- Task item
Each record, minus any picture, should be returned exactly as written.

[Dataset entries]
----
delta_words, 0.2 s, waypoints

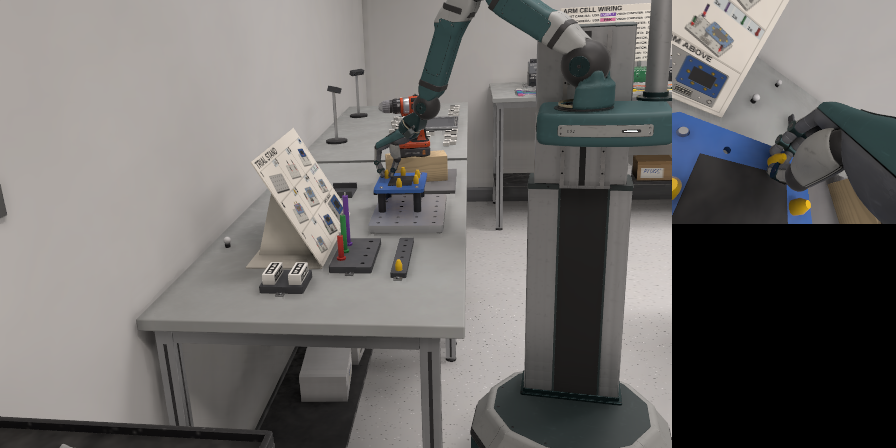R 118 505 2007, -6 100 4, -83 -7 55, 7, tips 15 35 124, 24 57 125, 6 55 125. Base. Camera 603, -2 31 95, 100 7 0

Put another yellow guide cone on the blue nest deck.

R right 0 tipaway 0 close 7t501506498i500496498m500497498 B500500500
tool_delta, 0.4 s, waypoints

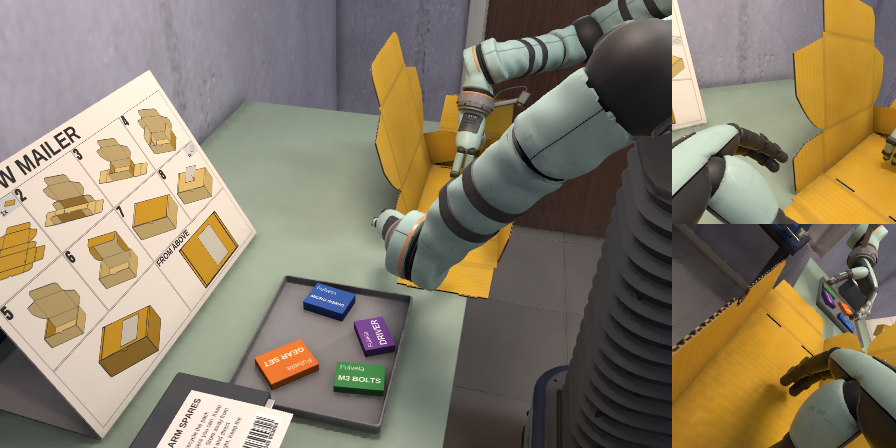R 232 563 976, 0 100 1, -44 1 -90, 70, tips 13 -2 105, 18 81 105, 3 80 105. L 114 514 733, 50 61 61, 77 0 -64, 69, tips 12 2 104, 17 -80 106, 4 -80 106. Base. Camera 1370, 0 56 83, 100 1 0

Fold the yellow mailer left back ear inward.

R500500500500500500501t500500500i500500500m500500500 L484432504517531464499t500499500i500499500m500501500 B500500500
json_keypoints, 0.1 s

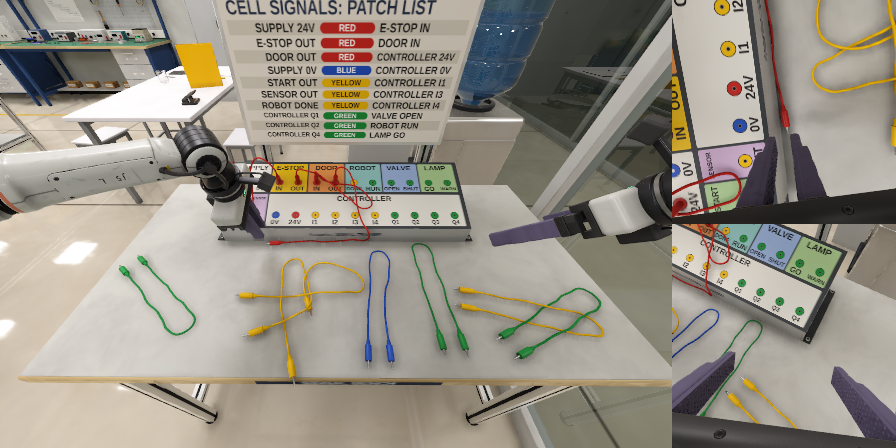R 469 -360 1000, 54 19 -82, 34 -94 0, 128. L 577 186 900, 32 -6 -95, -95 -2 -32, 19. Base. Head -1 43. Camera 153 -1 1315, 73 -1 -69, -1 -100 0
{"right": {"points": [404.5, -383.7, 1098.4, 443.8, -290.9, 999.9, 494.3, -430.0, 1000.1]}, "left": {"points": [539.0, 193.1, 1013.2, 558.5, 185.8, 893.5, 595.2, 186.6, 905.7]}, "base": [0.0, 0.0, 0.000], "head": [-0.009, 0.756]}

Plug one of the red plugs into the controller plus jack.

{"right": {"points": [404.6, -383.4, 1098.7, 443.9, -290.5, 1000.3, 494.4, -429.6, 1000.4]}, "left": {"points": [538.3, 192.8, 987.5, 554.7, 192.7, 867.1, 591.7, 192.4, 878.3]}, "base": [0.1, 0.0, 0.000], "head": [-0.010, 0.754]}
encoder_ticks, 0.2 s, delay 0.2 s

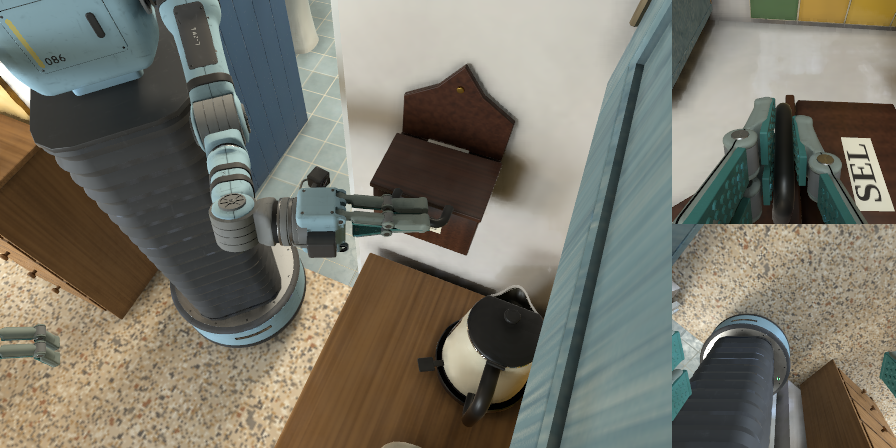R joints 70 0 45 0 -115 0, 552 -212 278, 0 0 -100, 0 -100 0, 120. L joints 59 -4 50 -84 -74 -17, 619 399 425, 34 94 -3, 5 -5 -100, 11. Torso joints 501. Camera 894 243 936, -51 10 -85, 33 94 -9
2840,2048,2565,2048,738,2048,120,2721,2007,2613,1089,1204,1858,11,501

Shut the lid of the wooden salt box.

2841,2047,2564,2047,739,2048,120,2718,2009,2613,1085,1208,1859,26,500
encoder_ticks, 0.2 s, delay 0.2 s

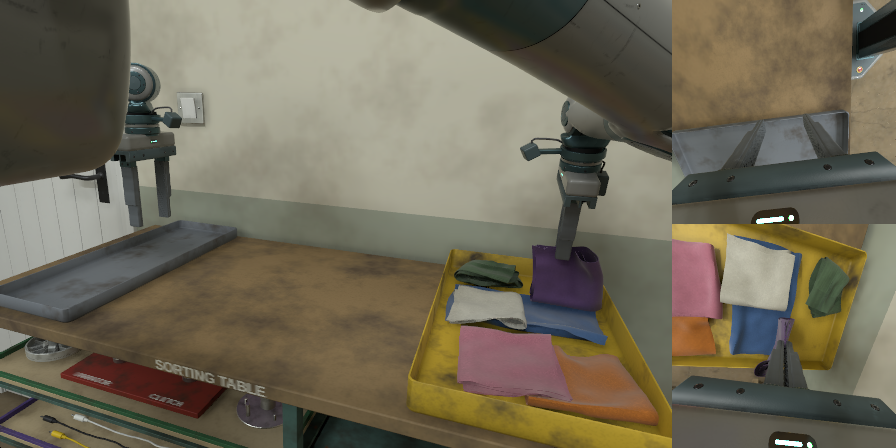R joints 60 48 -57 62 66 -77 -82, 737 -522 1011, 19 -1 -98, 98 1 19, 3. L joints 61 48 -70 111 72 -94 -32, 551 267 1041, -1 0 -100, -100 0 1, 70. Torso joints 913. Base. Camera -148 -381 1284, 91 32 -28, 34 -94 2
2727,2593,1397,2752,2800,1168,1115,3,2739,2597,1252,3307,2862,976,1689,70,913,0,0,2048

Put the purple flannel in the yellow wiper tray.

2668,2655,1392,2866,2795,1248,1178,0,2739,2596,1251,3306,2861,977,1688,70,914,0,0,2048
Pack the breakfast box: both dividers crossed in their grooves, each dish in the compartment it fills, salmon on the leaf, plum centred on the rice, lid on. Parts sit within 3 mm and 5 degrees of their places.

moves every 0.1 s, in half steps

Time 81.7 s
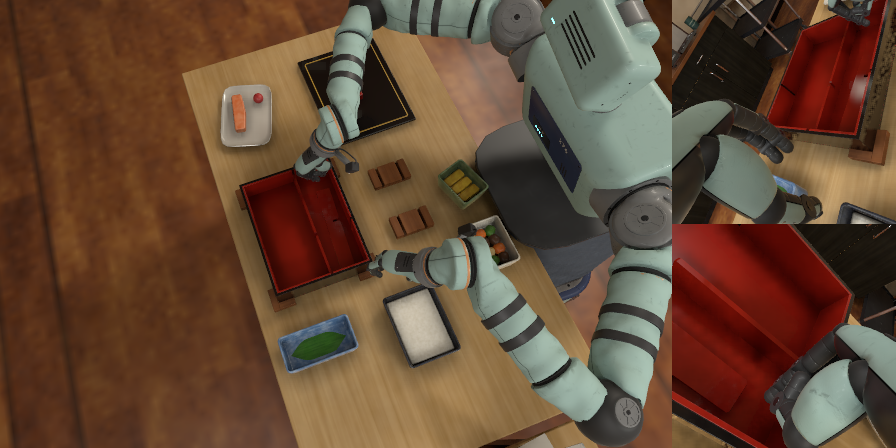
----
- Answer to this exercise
delta_words, 0.2 s, waypoints

R 118 505 2007, -6 100 4, -83 -7 55, 7, tips 15 35 124, 24 57 125, 6 55 125. Base. Camera 603, -2 31 95, 100 7 0

Put another yellow guide cone on the blue nest deck.

R right 0 tipaway 0 close 7t501506498i500496498m500497498 B500500500
tool_delta, 0.4 s, waypoints

R 232 563 976, 0 100 1, -44 1 -90, 70, tips 13 -2 105, 18 81 105, 3 80 105. L 114 514 733, 50 61 61, 77 0 -64, 69, tips 12 2 104, 17 -80 106, 4 -80 106. Base. Camera 1370, 0 56 83, 100 1 0

Fold the yellow mailer left back ear inward.

R500500500500500500501t500500500i500500500m500500500 L484432504517531464499t500499500i500499500m500501500 B500500500
json_keypoints, 0.1 s

R 469 -360 1000, 54 19 -82, 34 -94 0, 128. L 577 186 900, 32 -6 -95, -95 -2 -32, 19. Base. Head -1 43. Camera 153 -1 1315, 73 -1 -69, -1 -100 0
{"right": {"points": [404.5, -383.7, 1098.4, 443.8, -290.9, 999.9, 494.3, -430.0, 1000.1]}, "left": {"points": [539.0, 193.1, 1013.2, 558.5, 185.8, 893.5, 595.2, 186.6, 905.7]}, "base": [0.0, 0.0, 0.000], "head": [-0.009, 0.756]}

Plug one of the red plugs into the controller plus jack.

{"right": {"points": [404.6, -383.4, 1098.7, 443.9, -290.5, 1000.3, 494.4, -429.6, 1000.4]}, "left": {"points": [538.3, 192.8, 987.5, 554.7, 192.7, 867.1, 591.7, 192.4, 878.3]}, "base": [0.1, 0.0, 0.000], "head": [-0.010, 0.754]}
encoder_ticks, 0.2 s, delay 0.2 s

R joints 70 0 45 0 -115 0, 552 -212 278, 0 0 -100, 0 -100 0, 120. L joints 59 -4 50 -84 -74 -17, 619 399 425, 34 94 -3, 5 -5 -100, 11. Torso joints 501. Camera 894 243 936, -51 10 -85, 33 94 -9
2840,2048,2565,2048,738,2048,120,2721,2007,2613,1089,1204,1858,11,501

Shut the lid of the wooden salt box.

2841,2047,2564,2047,739,2048,120,2718,2009,2613,1085,1208,1859,26,500
encoder_ticks, 0.2 s, delay 0.2 s

R joints 60 48 -57 62 66 -77 -82, 737 -522 1011, 19 -1 -98, 98 1 19, 3. L joints 61 48 -70 111 72 -94 -32, 551 267 1041, -1 0 -100, -100 0 1, 70. Torso joints 913. Base. Camera -148 -381 1284, 91 32 -28, 34 -94 2
2727,2593,1397,2752,2800,1168,1115,3,2739,2597,1252,3307,2862,976,1689,70,913,0,0,2048

Put the purple flannel in the yellow wiper tray.

2668,2655,1392,2866,2795,1248,1178,0,2739,2596,1251,3306,2861,977,1688,70,914,0,0,2048
Pack the breakfast box: both dividers crossed in their grooves, each dish in the compartment it fills, salmon on the leaf, plum centred on the rice, lid on. Parts sit within 3 mm and 5 degrees of their places.

moves every 0.1 s, in half steps

Time 81.7 s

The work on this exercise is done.